Последние две антитезы, как мне кажется, очень интересные и не столь очевидные, как все предыдущие. С модусом обладания он связывает талант, а с модусом бытия – гений. Многие считают, что талант и гений соотносятся просто количественно. Гений, мол, это очень большой талант, а талант – это недоразвитый гений. Марсель считает, что все наоборот. Талант – это то, что нам дано (судьбой, Богом, родителями, воспитанием), чем пользуются или не пользуются как инструментом, чем обладают, что от меня отделимо.
Мне это дано, но я могу это похоронить («закопать талант в землю», как сказано в Евангелии), могу продаться (как в «Портрете» Гоголя), могу не использовать.
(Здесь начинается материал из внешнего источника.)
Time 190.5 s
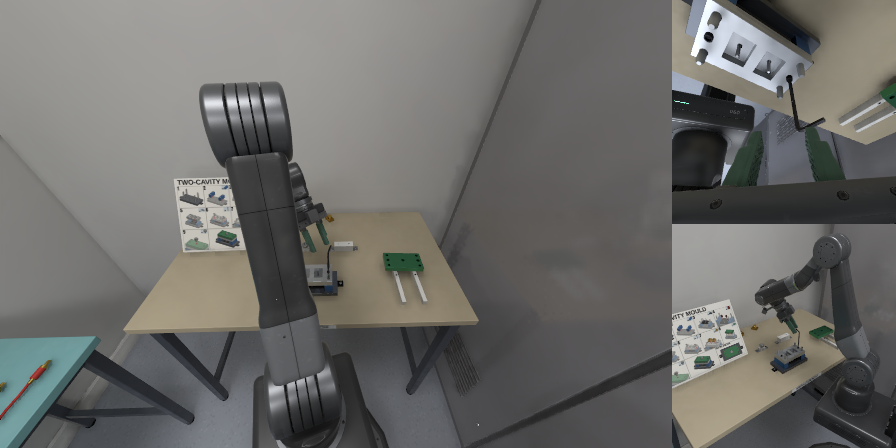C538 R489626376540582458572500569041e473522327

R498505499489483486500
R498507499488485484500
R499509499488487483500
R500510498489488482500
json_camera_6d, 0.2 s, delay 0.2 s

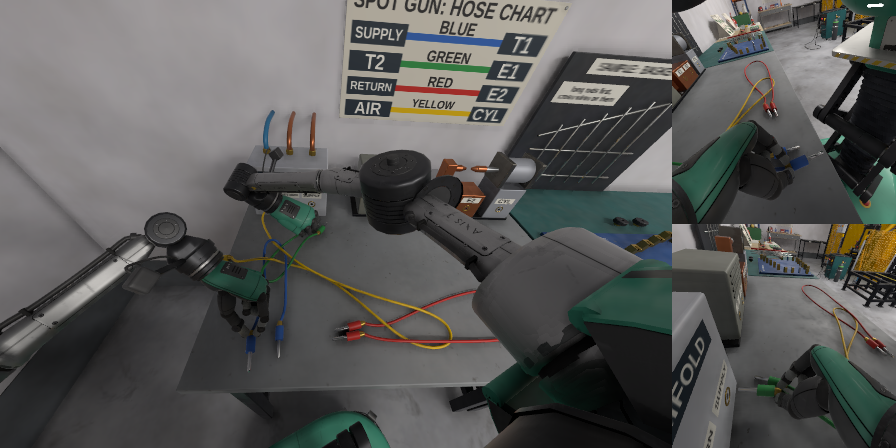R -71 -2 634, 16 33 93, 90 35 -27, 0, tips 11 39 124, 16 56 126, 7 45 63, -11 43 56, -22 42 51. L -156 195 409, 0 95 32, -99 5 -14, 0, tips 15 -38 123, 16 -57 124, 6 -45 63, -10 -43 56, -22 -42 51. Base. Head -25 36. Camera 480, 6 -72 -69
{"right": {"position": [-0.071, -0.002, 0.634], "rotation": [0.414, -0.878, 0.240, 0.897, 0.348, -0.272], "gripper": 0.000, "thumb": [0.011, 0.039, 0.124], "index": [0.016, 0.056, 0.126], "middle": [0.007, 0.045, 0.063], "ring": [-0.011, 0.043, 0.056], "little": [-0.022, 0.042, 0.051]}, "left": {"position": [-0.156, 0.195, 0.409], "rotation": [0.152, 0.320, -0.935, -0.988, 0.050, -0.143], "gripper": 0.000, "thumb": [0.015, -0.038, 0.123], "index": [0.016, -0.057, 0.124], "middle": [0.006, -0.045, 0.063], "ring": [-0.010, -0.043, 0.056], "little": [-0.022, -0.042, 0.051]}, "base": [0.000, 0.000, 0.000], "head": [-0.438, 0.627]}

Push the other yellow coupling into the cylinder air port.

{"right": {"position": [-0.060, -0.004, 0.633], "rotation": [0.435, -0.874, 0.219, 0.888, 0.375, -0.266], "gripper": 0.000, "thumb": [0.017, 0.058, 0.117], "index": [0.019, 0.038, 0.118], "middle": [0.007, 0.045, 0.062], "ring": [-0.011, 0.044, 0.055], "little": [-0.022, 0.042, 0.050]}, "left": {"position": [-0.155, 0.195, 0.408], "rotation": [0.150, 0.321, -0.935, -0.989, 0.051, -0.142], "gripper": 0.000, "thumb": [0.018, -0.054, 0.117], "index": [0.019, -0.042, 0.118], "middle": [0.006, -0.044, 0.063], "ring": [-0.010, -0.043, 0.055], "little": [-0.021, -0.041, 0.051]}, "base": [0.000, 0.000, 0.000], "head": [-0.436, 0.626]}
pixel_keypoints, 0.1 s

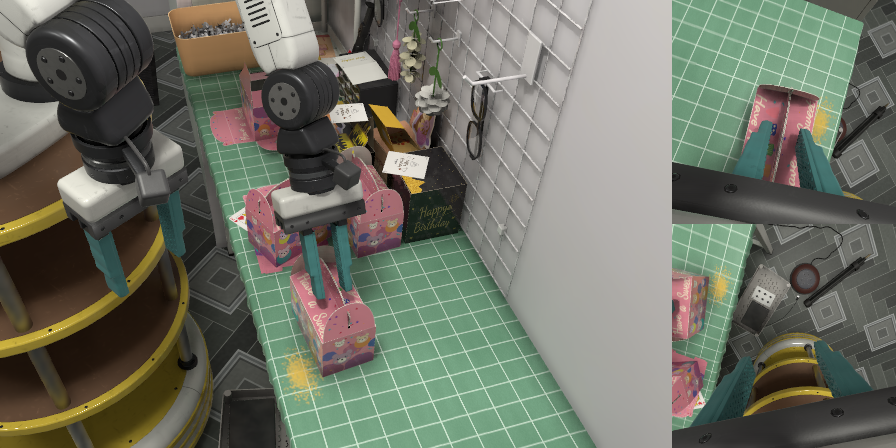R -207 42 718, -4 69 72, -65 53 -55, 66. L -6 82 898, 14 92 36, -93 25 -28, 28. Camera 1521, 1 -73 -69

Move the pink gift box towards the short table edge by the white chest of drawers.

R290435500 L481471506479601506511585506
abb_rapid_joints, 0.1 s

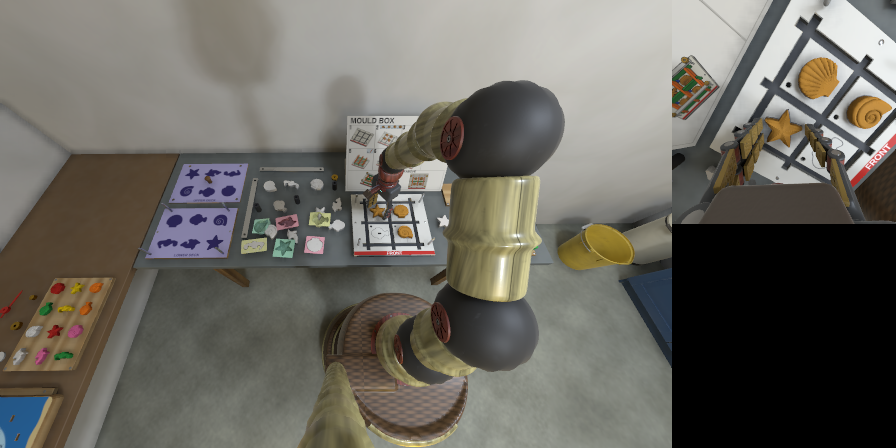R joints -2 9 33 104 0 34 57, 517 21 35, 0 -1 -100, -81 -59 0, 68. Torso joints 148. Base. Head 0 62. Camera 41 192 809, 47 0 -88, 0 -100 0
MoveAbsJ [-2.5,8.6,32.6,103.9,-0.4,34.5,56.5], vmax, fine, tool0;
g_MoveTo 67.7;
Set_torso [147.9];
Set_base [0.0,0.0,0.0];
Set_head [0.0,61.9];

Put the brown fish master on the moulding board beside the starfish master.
А гений – это то, что я есть, это я сам. Гений – это дело не в масштабе, это не громадная фигура. Гении по Марселю отличаются не количественно, а качественно. Талант – это то, что отделимо от человека, гений – это сам человек. Поэтому он рассматривает эту антитезу как два модуса бытия и обладания. Не знаю, убедил ли вас Габриэль Марсель, согласитесь ли вы с ним в понимании гения и таланта? Меня он почти убедил. Мне кажется, хрестоматийный пример к такому пониманию гения и таланта – Моцарт и Сальери (не реальные, конечно, а в гениальной трагедии Пушкина). Пушкинский Моцарт предельно органичен и естествен (он, так сказать, познал свое Дао и не пытается что-то изображать), а пушкинский Сальери предельно искусствен и одержим жаждой зависти и обладания.И наконец, еще одна антитеза, которая венчает собой этот ряд антитез: самоубийца и мученик. Казалось бы, это близкие понятия, но, по Марселю, это предельно разные понятия.
Самоубийца – это предельное воплощение модуса обладания. Я отвергаю Бога, себя, свою жизнь, я обладаю собой как объектом. И высший знак, высшее проявление этого обладания то, что я убиваю себя, отнимаю себя у себя. Мир чужд и враждебен мне, Бога я не приемлю, себя воспринимаю как вещь. Поэтому я ее ломаю и выкидываю. Прямо его противоположным, хотя, казалось бы, внешне очень и похожим, является модус мученика, потому что мученик противоположен самоубийце. Это предельная близость и доверие к Богу, предельное слияние с ним. Не противопоставление, не отрицание, не гордыня. Мученик, по Марселю, предельно противоположен самоубийце.Вот, повторю еще раз в завершение, базовая антитеза: бытие-обладание обыгрывается и раскрывается Марселем через целый ряд других пар оппозиций-противопоставлений: талант-гений, самоубийца-мученик, идеолог-мыслитель, эксперт-мудрец, знание-вера, свидетельство-доказательство и некоторые другие.
Я перейду к завершающей части разговора о Марселе. Как я уже несколько раз сегодня говорил, Марсель предельно не абстрактный, не систематический философ. Он говорит всегда о принципиально необобщаемом, необъективируемом и несистематизируемом. И хотя, как вы, конечно, уже почувствовали, Габриэль Марсель – глубоко религиозный философ, но он говорит о трансцендентном не как о чем-то далеком, абстрактном, анонимном, а он говорит об обыденном человеке: о его переживаниях, о таинствах нашего бытия, о человеческих состояниях. И именно через это он выходит на религиозные вопросы.
Я хотел бы коснуться понятий, о которых много размышляет Марсель: это верность и надежда. Два проявления человеческой жизни. Сам мир Марсель воспринимает, как все экзистенциалисты, глубоко трагически и катастрофически. Мир, в котором человек предельно отчужден, само тело наше стало объектом манипуляций, мы сами для себя чужие, бездомные «люди из барака». Мир, в котором правит техника, царит сциентизм. Мир, которым правят бюрократы, технократы, эксперты и идеологи. И вот в этом мире все-таки есть верность и есть надежда как некоторые свидетельства пути к Богу, пути примирения, вочеловечивания человека. Пути прямого, не дискурсивного, не рационального, не субъект-объектного.